Lo studio, pubblicato nella rivista Nature Communications, ha riguardato lo sviluppo e la validazione di nuovi test biochimici capaci di diagnosticare precocemente la presenza della malattia di Alzheimer, grazie al rilevamento di un biomarcatore, la proteina “tau” in una forma modificata detta “tau multi-fosforilata”, su liquido cerebrospinale (CSF) e su sangue. Le ricercatrici e ricercatori Uni Pg hanno ipotizzato che le forme di tau fosforilate in più parti della molecola – multifosfo-tau – possano avere un valore diagnostico superiore rispetto alle forme fosforilate in un unico sito. Hanno quindi sviluppato una modalità di misurazione per rilevare tau fosforilata simultaneamente in due diverse parti della molecola – T181 e T231  e ai siti T217 e T231. I risultati ottenuti hanno mostrato che le forme multi fosforilate hanno un’elevata accuratezza diagnostica nel distinguere i pazienti affetti da malattia di Alzheimer dai soggetti di controllo, sia nel liquido cerebro spinale che nel plasma. Il risultato, inoltre, è particolarmente significativo per il plasma, dove ha dimostrato una prestazione diagnostica superiore rispetto alle forme di tau fosforilata in un unico sito ad oggi comunemente utilizzate.

Lo studio ha coinvolto due coorti di pazienti con malattia di Alzheimer in diversi stadi clinici, pazienti con altre malattie neurodegenerative che evolvono in demenza e un gruppo di controllo.

I ricercatori hanno osservato che i livelli di proteina tau multi-fosforilata erano significativamente elevati nei pazienti con malattia di Alzheimer rispetto ai controlli, sia nel CSF che nel plasma. Alla realizzazione della ricerca ha partecipato la dottoranda Anna Lidia Wojdała, vincitrice di una selezione internazionale per effettuare il proprio dottorato di ricerca presso la Sezione di Neurologia, Dipartimento di Medicina e Chirurgia dello Studium, nell’ambito del progetto europeo MIRIADE  – Multi-omics Interdisciplinary Research Integration to Address Dementia Diagnosis -, finanziato dall’Unione Europea nell’ambito del programma Marie Skłodowska-Curie, volto a sviluppare nuovi biomarcatori per migliorare la diagnosi delle malattie neurodegenerative che causano demenza.
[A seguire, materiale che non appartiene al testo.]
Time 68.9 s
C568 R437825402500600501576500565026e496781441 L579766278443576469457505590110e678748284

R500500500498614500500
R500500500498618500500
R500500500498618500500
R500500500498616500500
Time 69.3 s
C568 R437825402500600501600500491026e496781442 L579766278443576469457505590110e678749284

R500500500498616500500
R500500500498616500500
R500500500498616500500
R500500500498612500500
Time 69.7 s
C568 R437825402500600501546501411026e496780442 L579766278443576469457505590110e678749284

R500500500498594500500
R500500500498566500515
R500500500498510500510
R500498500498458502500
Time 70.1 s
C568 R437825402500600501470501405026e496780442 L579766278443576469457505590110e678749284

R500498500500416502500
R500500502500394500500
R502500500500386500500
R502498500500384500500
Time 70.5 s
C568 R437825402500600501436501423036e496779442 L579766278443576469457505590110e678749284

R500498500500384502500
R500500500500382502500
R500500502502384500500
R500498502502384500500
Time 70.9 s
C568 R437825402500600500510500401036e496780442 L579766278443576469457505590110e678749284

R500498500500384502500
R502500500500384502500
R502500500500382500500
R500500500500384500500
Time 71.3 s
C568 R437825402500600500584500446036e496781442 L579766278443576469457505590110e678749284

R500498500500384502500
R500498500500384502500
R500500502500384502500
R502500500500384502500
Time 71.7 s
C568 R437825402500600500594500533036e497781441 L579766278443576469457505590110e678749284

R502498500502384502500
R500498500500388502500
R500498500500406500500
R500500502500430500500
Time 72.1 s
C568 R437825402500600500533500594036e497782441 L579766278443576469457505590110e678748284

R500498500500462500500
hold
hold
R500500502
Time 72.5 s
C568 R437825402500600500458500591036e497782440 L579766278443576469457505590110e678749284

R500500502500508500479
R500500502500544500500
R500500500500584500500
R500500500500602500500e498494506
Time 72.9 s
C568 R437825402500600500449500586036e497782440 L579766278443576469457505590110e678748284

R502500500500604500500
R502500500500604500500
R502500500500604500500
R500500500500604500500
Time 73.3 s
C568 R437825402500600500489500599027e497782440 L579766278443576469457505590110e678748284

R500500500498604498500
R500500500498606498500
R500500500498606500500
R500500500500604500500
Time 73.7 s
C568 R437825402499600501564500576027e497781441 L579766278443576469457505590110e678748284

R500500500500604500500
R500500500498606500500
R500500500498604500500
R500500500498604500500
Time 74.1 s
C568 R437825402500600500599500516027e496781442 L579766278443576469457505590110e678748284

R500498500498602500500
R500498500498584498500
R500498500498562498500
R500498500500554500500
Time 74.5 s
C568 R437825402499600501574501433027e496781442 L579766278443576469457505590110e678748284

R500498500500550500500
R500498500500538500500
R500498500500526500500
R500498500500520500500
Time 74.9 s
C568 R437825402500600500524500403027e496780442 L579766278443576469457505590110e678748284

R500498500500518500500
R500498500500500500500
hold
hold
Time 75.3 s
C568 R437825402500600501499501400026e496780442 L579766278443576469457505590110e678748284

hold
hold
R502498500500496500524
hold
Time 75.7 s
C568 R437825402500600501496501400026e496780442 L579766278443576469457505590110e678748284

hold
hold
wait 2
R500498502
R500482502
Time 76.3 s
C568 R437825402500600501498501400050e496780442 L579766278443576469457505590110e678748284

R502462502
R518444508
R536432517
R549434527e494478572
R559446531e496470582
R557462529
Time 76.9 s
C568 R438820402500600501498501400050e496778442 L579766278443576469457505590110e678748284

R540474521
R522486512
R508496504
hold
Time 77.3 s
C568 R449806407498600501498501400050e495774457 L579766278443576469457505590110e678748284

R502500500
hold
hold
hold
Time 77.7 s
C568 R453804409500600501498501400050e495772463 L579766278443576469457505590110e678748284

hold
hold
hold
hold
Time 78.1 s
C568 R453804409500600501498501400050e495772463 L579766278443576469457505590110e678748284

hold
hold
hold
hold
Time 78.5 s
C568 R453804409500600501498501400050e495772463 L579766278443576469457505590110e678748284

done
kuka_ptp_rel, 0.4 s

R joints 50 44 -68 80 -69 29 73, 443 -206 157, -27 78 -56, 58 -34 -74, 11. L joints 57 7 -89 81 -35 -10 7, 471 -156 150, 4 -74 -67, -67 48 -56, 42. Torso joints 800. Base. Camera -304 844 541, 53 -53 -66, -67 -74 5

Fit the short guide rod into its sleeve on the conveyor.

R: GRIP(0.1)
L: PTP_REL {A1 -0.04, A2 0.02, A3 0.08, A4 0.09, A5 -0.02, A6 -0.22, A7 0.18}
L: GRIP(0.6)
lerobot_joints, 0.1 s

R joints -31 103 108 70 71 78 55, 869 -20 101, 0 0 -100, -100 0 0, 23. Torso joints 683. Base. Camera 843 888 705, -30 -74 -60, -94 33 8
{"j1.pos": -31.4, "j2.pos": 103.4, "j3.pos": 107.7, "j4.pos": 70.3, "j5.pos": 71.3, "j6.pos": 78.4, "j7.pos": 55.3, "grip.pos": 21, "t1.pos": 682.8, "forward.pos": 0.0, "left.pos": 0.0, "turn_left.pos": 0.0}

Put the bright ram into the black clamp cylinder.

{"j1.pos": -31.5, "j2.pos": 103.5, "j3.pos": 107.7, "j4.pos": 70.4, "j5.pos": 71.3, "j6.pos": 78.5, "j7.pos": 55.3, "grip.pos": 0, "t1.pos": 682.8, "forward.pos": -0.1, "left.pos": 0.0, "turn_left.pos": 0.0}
“I risultati del nostro studio rappresentano un passo avanti fondamentale nella diagnosi precoce della malattia di Alzheimer, permettendoci di individuare dei nuovi biomarcatori di malattia molto accurati e affidabili anche quando misurati su un campione di sangue” – dichiara la prof.ssa Lucilla Parnetti, responsabile della Sezione di Neurologia e del Laboratorio di Neurochimica clinica presso l’Università degli Studi di Perugia. La rilevazione delle forme di tau multi-fosforilate nel plasma potrebbe diventare un importante strumento per identificare precocemente la malattia, monitorarne la progressione e valutare l’efficacia delle terapie”.

La malattia di Alzheimer è la più comune malattia neurodegenerativa dell’età adulta e avanzata e rappresenta la principale causa di demenza. I meccanismi alla base della malattia sono caratterizzati dall’accumulo nel cervello di depositi patologici di proteine, in particolare β-amiloide e proteina tau. La diagnosi precoce è fondamentale per poter mettere tempestivamente in atto il piano di cure più adeguato: i più recenti trattamenti capaci di bloccare i meccanismi patogenetici della malattia, infatti, saranno accessibili e efficaci solo se la diagnosi, basata sulla positività dei biomarcatori, è precoce.

Le collaborazioni internazionali – La ricerca è stata realizzata grazie a una collaborazione internazionale tra l’Università degli Studi di Perugia, l’Università di Amsterdam – UMC e la Quanterix Corp, l’azienda statunitense presso la quale la dott.ssa Wojdała ha condotto alcuni degli esperimenti chiave. Tra gli altri autori dello studio figurano il dott. Giovanni Bellomo, il dott. Lorenzo Gaetani, il prof. Davide Chiasserini – coordinatore delle attività in laboratorio della dott.ssa Wojdala e dello sviluppo degli immunodosaggi – e la prof.ssa Lucilla Parnetti dell’Ateneo Perugino, nonché la prof.ssa Charlotte Teunissen, responsabile del Laboratorio di Neurochimica presso l’Amsterdam University Medical Center – UMC, la quale ha contribuito alla validazione clinica dei risultati.